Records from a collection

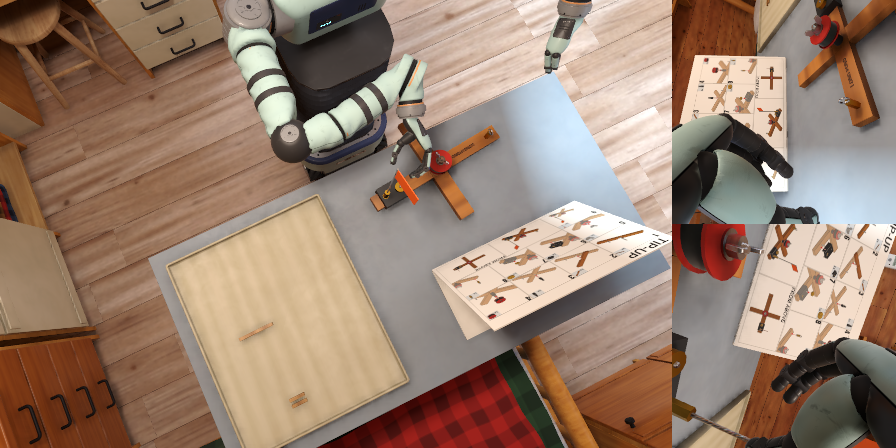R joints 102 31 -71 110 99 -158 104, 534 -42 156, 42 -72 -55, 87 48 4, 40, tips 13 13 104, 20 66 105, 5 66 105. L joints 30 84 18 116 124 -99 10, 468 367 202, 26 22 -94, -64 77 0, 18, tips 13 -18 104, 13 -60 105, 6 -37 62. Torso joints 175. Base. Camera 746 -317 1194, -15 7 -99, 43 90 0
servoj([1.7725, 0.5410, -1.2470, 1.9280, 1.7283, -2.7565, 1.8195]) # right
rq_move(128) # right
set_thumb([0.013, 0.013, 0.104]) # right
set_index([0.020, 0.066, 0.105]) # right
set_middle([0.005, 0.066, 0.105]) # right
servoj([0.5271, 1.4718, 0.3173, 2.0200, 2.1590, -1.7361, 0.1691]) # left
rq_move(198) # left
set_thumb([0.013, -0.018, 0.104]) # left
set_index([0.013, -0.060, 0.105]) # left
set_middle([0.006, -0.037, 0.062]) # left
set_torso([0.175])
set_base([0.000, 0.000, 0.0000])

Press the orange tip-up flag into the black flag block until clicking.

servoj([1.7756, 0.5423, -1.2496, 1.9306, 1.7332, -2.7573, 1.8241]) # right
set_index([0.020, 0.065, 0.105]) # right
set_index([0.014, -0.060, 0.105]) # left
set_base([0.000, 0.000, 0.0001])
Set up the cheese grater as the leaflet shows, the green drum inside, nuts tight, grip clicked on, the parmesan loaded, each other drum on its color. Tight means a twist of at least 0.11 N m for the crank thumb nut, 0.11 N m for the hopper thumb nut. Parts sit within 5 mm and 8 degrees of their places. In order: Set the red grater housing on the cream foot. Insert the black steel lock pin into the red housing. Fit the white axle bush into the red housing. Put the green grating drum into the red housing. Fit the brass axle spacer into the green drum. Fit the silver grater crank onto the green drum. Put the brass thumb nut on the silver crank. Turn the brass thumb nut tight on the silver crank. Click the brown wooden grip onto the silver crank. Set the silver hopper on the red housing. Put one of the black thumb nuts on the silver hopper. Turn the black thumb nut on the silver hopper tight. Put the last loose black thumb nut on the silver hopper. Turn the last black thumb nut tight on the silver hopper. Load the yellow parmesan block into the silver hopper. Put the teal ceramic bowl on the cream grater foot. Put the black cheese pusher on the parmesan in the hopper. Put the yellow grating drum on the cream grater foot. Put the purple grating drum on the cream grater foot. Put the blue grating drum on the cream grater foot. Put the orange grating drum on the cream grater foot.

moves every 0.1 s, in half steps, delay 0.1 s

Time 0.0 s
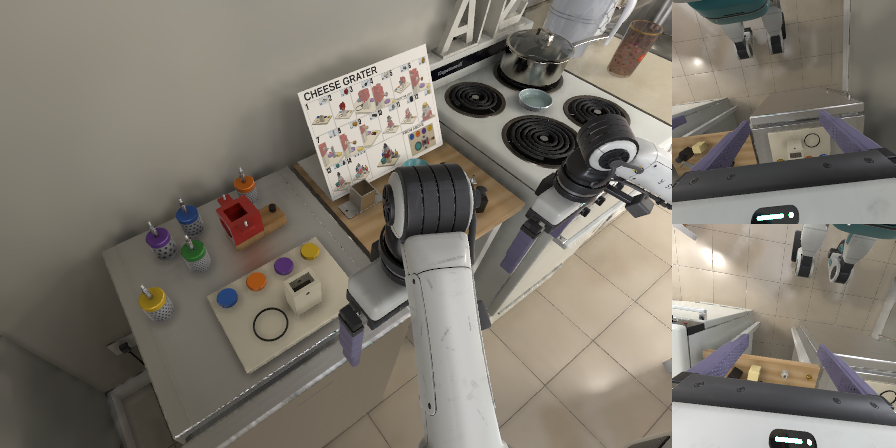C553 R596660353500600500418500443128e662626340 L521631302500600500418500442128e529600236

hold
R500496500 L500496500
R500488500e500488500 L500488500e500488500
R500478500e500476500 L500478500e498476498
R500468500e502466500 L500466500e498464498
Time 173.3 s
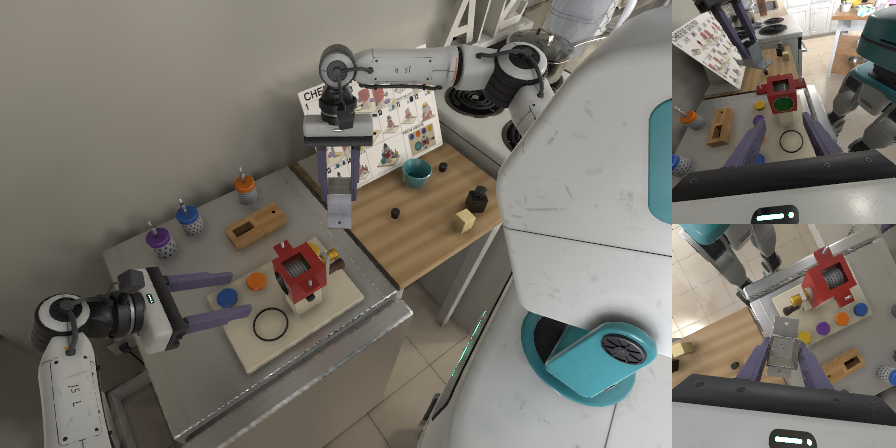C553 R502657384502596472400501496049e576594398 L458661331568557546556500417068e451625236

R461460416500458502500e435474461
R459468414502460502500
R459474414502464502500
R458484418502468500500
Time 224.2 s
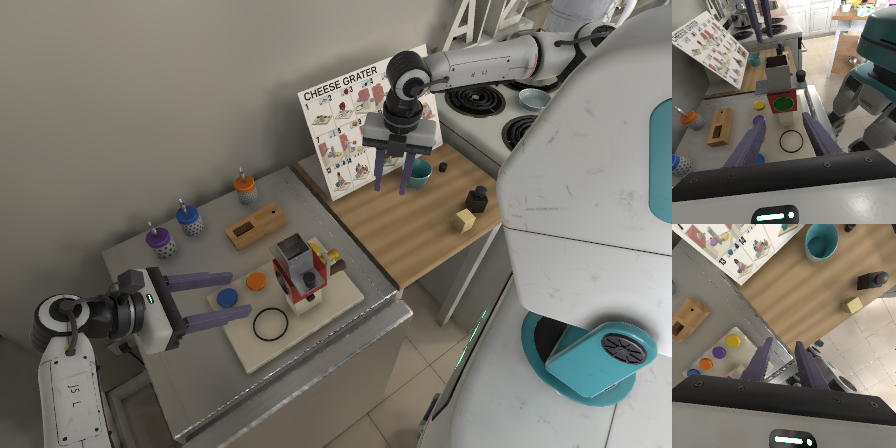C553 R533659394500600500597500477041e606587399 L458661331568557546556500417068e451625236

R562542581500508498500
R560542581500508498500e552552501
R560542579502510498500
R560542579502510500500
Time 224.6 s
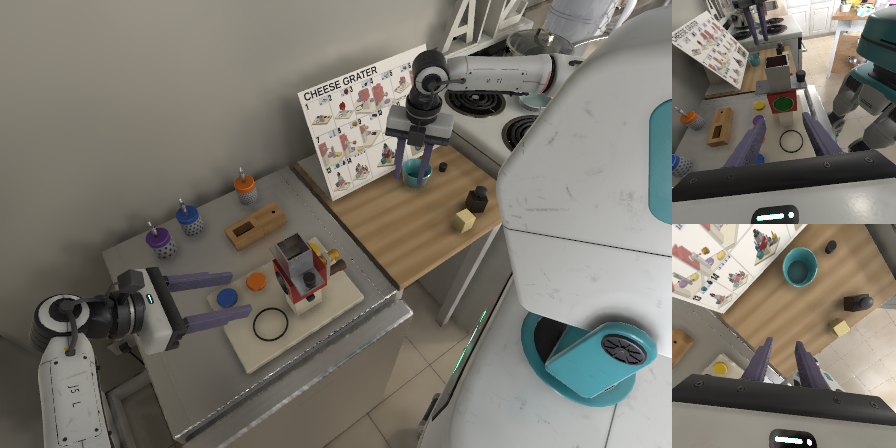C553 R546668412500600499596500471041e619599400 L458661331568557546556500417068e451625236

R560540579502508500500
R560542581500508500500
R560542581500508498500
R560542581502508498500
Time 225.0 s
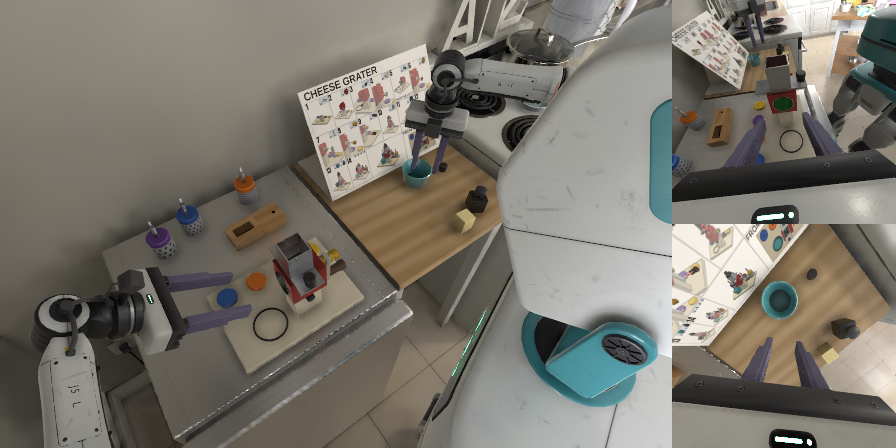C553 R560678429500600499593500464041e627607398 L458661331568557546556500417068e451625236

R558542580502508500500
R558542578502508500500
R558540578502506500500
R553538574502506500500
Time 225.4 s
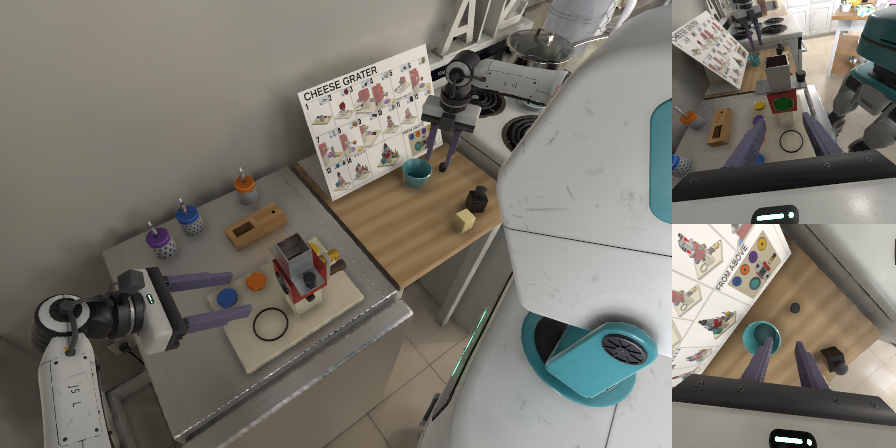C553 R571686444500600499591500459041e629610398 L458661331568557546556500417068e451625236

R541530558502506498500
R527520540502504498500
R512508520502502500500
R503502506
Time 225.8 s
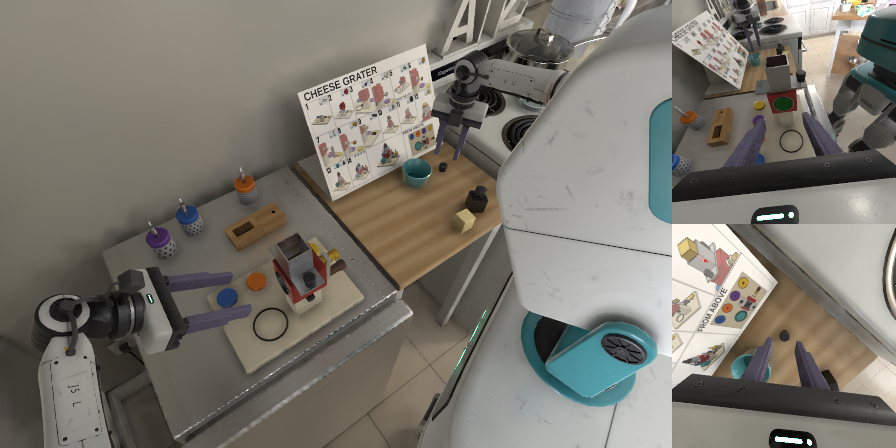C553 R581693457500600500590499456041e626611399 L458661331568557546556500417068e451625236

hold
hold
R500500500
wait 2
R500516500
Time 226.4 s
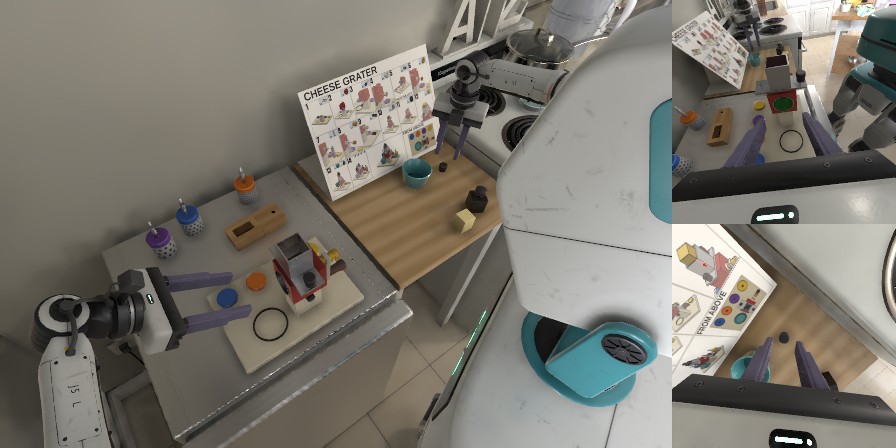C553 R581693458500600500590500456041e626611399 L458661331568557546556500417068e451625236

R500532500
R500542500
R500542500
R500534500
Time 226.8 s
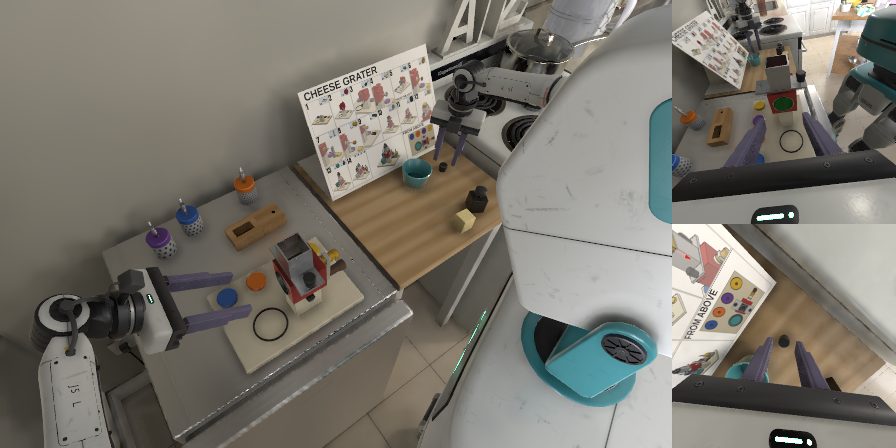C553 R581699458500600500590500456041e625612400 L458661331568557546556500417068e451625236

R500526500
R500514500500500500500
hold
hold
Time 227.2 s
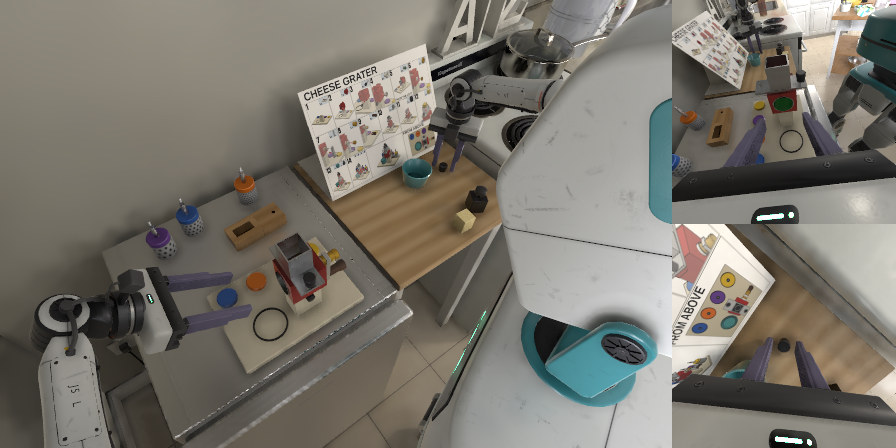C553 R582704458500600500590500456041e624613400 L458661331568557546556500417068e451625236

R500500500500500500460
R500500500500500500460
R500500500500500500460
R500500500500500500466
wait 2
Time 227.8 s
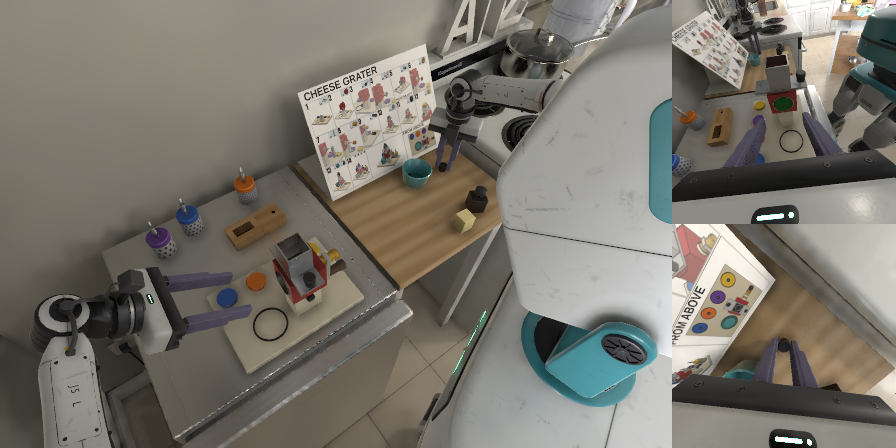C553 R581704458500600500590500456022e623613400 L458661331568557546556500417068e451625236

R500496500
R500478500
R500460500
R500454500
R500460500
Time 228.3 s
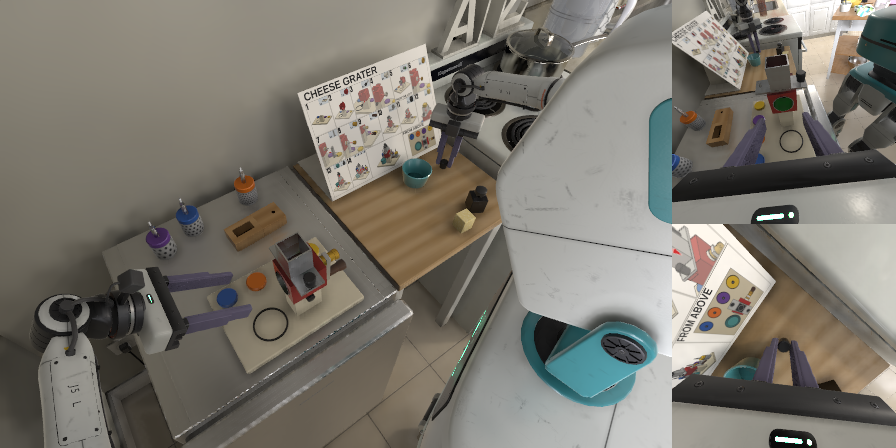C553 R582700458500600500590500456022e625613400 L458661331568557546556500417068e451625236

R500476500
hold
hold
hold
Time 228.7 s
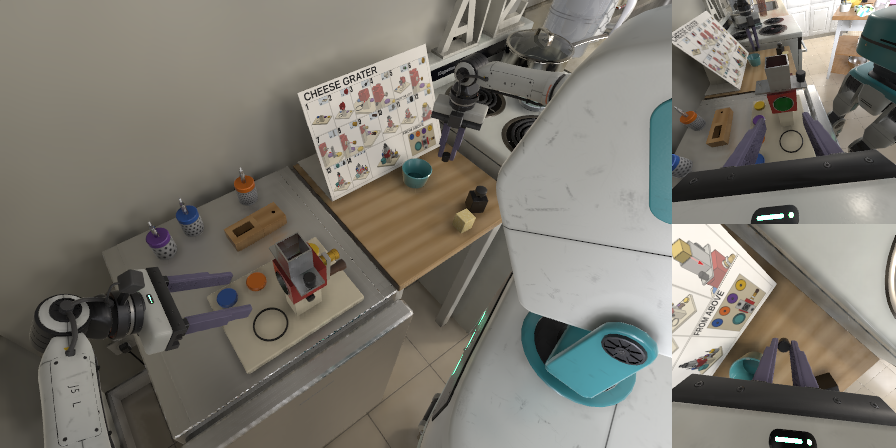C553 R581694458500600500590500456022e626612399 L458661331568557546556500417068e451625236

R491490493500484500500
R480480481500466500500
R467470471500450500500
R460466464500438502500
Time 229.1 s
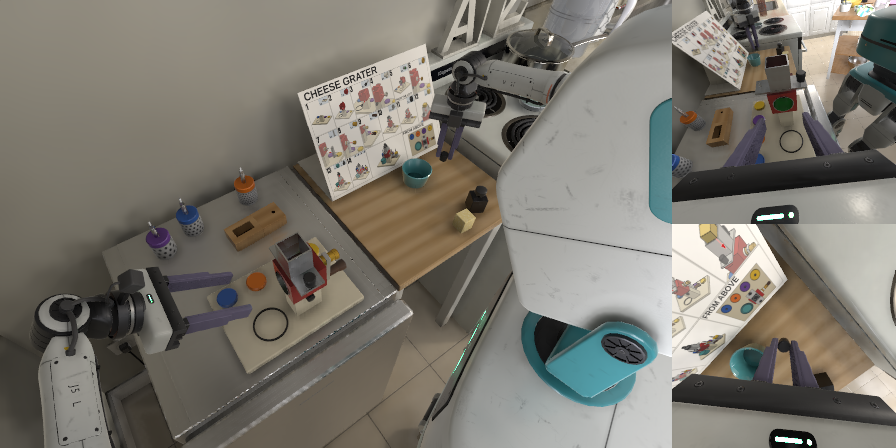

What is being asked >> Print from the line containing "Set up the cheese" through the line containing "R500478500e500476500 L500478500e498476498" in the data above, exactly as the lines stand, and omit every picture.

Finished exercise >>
Set up the cheese grater as the leaflet shows, the green drum inside, nuts tight, grip clicked on, the parmesan loaded, each other drum on its color. Tight means a twist of at least 0.11 N m for the crank thumb nut, 0.11 N m for the hopper thumb nut. Parts sit within 5 mm and 8 degrees of their places. In order: Set the red grater housing on the cream foot. Insert the black steel lock pin into the red housing. Fit the white axle bush into the red housing. Put the green grating drum into the red housing. Fit the brass axle spacer into the green drum. Fit the silver grater crank onto the green drum. Put the brass thumb nut on the silver crank. Turn the brass thumb nut tight on the silver crank. Click the brown wooden grip onto the silver crank. Set the silver hopper on the red housing. Put one of the black thumb nuts on the silver hopper. Turn the black thumb nut on the silver hopper tight. Put the last loose black thumb nut on the silver hopper. Turn the last black thumb nut tight on the silver hopper. Load the yellow parmesan block into the silver hopper. Put the teal ceramic bowl on the cream grater foot. Put the black cheese pusher on the parmesan in the hopper. Put the yellow grating drum on the cream grater foot. Put the purple grating drum on the cream grater foot. Put the blue grating drum on the cream grater foot. Put the orange grating drum on the cream grater foot.

moves every 0.1 s, in half steps, delay 0.1 s

Time 0.0 s
C553 R596660353500600500418500443128e662626340 L521631302500600500418500442128e529600236

hold
R500496500 L500496500
R500488500e500488500 L500488500e500488500
R500478500e500476500 L500478500e498476498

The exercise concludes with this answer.